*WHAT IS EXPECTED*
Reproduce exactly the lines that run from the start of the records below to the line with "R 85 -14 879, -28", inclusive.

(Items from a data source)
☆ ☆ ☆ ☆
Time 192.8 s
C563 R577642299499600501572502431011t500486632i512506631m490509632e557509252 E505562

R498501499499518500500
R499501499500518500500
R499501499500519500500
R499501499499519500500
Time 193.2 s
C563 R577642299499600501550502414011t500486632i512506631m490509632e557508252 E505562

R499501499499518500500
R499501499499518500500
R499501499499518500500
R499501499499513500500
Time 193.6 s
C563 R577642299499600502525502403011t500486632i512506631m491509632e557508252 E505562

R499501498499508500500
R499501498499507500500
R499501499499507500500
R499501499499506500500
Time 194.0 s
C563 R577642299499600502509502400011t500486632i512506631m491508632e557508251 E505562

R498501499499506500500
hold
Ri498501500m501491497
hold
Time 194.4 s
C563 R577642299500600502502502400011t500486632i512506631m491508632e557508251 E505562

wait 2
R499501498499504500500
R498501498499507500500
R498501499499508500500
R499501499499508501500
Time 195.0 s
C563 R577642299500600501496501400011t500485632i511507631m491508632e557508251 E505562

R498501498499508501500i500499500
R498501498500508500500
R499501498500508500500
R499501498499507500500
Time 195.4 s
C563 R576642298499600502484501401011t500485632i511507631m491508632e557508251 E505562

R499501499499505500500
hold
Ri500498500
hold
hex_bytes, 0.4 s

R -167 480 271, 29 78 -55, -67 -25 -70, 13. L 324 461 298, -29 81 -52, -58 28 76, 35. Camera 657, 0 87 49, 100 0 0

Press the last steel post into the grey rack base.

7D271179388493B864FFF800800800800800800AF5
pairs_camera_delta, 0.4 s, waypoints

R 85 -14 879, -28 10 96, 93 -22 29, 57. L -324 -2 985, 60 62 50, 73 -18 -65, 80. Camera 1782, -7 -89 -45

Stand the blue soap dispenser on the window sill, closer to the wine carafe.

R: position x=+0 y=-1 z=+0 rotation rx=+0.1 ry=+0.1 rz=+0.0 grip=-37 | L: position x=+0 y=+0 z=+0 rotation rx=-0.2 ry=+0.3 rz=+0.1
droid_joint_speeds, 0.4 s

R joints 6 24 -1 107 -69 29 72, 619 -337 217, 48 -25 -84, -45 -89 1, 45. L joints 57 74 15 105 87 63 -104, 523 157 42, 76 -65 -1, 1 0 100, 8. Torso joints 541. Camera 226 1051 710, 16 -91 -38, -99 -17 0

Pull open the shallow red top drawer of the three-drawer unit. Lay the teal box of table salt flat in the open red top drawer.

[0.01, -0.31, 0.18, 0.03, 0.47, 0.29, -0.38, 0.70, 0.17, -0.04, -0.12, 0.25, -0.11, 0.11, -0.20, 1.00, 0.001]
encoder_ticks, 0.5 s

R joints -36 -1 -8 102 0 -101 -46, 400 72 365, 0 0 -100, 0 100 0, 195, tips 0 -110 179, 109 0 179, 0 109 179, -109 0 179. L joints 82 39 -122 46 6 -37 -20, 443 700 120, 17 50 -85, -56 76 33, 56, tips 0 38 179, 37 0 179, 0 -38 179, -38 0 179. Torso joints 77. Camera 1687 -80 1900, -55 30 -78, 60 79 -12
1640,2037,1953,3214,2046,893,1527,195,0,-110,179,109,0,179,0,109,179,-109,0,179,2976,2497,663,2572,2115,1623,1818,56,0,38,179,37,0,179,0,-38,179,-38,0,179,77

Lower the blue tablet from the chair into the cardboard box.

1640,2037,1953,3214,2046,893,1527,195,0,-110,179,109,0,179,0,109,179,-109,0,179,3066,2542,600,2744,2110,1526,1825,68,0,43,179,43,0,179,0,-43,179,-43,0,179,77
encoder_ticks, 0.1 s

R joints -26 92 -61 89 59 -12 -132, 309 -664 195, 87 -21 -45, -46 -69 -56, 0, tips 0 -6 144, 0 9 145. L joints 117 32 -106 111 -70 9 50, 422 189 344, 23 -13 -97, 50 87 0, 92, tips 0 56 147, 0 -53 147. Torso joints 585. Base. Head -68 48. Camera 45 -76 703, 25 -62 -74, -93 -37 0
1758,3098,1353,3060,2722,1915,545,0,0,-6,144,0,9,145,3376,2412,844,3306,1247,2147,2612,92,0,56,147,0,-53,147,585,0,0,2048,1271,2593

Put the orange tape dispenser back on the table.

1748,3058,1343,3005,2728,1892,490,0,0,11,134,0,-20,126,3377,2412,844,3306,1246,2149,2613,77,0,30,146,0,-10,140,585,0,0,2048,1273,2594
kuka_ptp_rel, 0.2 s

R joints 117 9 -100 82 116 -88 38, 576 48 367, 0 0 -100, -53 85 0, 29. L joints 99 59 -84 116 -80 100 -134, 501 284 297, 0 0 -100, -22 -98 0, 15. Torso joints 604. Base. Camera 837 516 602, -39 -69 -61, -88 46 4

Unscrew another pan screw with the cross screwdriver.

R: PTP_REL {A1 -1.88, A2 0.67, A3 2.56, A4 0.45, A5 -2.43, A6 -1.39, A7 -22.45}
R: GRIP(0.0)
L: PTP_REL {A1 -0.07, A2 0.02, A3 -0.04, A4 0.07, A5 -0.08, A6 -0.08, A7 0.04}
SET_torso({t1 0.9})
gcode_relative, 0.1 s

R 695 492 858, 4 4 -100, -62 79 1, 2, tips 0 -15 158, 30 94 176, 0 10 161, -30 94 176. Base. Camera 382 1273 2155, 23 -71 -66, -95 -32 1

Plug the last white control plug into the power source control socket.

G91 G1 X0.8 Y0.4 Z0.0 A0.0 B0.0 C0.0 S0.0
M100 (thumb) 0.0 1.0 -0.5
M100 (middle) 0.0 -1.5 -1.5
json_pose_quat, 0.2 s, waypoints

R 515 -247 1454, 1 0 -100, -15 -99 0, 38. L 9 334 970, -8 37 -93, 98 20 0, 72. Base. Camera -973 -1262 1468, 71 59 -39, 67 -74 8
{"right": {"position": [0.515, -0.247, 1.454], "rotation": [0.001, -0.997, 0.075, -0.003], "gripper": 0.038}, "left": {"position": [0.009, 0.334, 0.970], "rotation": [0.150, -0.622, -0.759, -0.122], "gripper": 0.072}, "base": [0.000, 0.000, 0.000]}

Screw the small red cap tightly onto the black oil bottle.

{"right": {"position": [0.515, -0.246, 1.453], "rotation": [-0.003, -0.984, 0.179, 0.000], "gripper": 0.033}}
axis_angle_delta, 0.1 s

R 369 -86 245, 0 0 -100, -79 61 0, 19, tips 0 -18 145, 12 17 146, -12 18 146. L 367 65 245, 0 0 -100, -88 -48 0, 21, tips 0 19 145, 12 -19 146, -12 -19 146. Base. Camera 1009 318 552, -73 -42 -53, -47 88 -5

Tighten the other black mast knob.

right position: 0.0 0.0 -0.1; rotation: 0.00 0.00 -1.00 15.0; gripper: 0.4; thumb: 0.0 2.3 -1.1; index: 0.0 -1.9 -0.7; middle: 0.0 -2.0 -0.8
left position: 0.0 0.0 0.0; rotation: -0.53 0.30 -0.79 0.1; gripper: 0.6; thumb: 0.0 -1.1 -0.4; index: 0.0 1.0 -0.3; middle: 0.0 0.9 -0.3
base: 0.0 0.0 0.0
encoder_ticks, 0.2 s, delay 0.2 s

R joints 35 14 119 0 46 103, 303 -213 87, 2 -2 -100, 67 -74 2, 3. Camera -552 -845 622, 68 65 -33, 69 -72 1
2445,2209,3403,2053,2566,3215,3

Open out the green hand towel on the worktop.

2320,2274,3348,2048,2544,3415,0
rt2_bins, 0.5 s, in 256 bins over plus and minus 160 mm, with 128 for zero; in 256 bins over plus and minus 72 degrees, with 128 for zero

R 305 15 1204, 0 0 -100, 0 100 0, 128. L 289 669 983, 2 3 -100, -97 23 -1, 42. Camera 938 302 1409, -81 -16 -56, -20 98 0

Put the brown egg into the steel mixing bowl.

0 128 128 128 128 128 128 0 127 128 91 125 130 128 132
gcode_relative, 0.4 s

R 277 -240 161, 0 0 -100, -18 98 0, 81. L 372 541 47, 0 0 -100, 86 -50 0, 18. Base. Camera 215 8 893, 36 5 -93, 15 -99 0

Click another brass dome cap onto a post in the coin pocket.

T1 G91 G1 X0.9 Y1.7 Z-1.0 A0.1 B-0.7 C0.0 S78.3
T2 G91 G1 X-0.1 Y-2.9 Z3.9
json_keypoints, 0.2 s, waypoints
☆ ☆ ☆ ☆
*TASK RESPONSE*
Time 192.8 s
C563 R577642299499600501572502431011t500486632i512506631m490509632e557509252 E505562

R498501499499518500500
R499501499500518500500
R499501499500519500500
R499501499499519500500
Time 193.2 s
C563 R577642299499600501550502414011t500486632i512506631m490509632e557508252 E505562

R499501499499518500500
R499501499499518500500
R499501499499518500500
R499501499499513500500
Time 193.6 s
C563 R577642299499600502525502403011t500486632i512506631m491509632e557508252 E505562

R499501498499508500500
R499501498499507500500
R499501499499507500500
R499501499499506500500
Time 194.0 s
C563 R577642299499600502509502400011t500486632i512506631m491508632e557508251 E505562

R498501499499506500500
hold
Ri498501500m501491497
hold
Time 194.4 s
C563 R577642299500600502502502400011t500486632i512506631m491508632e557508251 E505562

wait 2
R499501498499504500500
R498501498499507500500
R498501499499508500500
R499501499499508501500
Time 195.0 s
C563 R577642299500600501496501400011t500485632i511507631m491508632e557508251 E505562

R498501498499508501500i500499500
R498501498500508500500
R499501498500508500500
R499501498499507500500
Time 195.4 s
C563 R576642298499600502484501401011t500485632i511507631m491508632e557508251 E505562

R499501499499505500500
hold
Ri500498500
hold
hex_bytes, 0.4 s

R -167 480 271, 29 78 -55, -67 -25 -70, 13. L 324 461 298, -29 81 -52, -58 28 76, 35. Camera 657, 0 87 49, 100 0 0

Press the last steel post into the grey rack base.

7D271179388493B864FFF800800800800800800AF5
pairs_camera_delta, 0.4 s, waypoints

R 85 -14 879, -28 10 96, 93 -22 29, 57. L -324 -2 985, 60 62 50, 73 -18 -65, 80. Camera 1782, -7 -89 -45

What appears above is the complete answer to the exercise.